To address these gaps, this study establishes an improved SFR model and incorporates VI and FFR as two distinct frequency regulation resources within a unified analytical framework. The main contributions of this study are as follows:
  • Within the improved SFR model incorporating multiple frequency regulation resources, the analytical relationships between the RoCoF and nadir with respect to VI and FFR are derived separately, revealing the demand mechanism by which each type of constraint drives the configuration of each resource type. On this basis, with reference to the Australian FCAS market pricing framework, a coordinated optimization model for VI and FFR resources is formulated with the objective of minimizing ancillary service cost.
  • Through systematic case studies across multiple renewable generation integration levels and credible contingency magnitudes, the variation patterns of VI and FFR configuration requirements and system cost under different scenarios are quantitatively revealed, the condition boundaries under which each resource type dominates frequency security are identified, and quantitative guidance is provided for economically optimal resource planning in low-inertia grids.
The remainder of this study is organized as follows: Section 2 establishes the improved SFR model and derives the analytical relationships for frequency security metrics. Section 3 formulates the coordinated optimization model. Section 4 presents multi-scenario case study analyses. Section 5 draws the conclusions.

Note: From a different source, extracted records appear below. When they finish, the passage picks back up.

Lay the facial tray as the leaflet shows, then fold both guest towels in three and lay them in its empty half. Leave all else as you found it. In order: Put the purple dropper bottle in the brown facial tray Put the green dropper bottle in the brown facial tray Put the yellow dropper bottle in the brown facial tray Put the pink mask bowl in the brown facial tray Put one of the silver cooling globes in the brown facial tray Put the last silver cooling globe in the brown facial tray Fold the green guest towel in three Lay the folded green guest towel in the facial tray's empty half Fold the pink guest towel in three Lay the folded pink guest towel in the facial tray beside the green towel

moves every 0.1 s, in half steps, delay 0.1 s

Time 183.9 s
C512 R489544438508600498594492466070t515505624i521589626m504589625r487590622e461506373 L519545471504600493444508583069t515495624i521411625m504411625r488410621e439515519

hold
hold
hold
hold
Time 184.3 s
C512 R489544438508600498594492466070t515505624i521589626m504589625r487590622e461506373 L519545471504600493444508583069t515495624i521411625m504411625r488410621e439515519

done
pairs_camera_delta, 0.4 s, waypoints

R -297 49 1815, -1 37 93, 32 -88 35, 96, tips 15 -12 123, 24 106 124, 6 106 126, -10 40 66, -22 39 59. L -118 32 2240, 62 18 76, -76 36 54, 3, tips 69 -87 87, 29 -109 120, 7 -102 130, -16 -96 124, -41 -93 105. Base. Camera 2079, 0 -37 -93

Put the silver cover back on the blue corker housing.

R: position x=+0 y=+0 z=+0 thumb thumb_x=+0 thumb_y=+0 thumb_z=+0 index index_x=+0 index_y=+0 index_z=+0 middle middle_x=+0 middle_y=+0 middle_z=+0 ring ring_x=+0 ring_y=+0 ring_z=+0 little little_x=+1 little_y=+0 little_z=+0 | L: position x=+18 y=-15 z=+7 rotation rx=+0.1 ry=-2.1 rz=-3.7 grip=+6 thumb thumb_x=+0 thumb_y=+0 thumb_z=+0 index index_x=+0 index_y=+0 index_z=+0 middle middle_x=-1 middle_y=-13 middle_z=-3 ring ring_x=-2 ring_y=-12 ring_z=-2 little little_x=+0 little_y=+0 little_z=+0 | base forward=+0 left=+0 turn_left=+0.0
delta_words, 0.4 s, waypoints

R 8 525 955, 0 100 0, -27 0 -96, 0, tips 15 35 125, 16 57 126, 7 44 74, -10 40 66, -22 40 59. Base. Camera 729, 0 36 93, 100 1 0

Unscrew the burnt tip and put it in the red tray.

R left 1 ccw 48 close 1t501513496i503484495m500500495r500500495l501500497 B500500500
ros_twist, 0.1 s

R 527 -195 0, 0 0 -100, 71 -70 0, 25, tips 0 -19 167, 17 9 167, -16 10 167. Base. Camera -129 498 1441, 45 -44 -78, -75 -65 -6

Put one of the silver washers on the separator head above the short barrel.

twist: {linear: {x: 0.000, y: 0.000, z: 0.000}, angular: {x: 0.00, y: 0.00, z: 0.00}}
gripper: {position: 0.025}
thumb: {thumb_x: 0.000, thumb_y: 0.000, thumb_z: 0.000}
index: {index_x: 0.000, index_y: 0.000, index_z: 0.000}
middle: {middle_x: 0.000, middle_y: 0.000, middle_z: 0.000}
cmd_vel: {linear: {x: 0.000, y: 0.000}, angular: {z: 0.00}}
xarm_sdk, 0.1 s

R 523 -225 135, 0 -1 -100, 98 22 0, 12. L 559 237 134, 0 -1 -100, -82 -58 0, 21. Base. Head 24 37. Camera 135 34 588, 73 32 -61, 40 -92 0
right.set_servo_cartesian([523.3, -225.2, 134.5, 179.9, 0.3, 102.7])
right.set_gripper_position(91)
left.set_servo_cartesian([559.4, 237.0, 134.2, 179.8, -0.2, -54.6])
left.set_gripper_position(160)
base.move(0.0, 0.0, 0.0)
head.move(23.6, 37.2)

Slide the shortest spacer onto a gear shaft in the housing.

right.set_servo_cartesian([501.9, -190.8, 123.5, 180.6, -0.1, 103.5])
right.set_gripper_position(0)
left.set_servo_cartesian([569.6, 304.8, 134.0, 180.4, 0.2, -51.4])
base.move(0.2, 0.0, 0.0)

2. Frequency Response Modeling with Multiple Regulation Resources

2.1. Mechanism of System Frequency Dynamic Response

The key indicators of power system frequency stability include the maximum RoCoF and the maximum frequency deviation. When a load disturbance occurs in the system, the system frequency deviates from its nominal value. During this transition, the rotational inertia of synchronous machines resists frequency changes, while the governor simultaneously responds to the frequency deviation, arresting the frequency decline and guiding the system toward a new equilibrium point [23], as illustrated in Figure 1.
From the characteristics of the frequency dynamic response, the frequency response process can be broadly divided into the arresting period and the recovery period. Based on the regulation resources that contribute during each phase and their energy source characteristics, three response types can be distinguished [7].
SIR is the inherent response to an imbalanced torque acting on the turbines of synchronous generators, which resists changes in the RoCoF and provides enough time for PFR to arrest the frequency. Upon the occurrence of a generation loss event, the synchronous generators in the system immediately release their stored kinetic energy to maintain the balance between generation and consumption, thereby suppressing frequency fluctuations.
PFR is the action to arrest and stabilize frequency in response to a frequency deviation. It originates from generator governor response, load response and other devices that provide immediate response based on local measurements and control. This regulation mechanism relies on the power transmission of mechanical systems, resulting in a relatively slow response; however, it can continuously provide power support over an extended period and effectively maintain the medium-to-long-term stability of the system frequency.
FFR is the controlled contribution of active power from a generating unit or power electronic device, aimed at relieving the torque imbalance of synchronous generators by rapidly increasing or reducing the active power injection to the system, which helps arrest the frequency change and support the frequency indirectly.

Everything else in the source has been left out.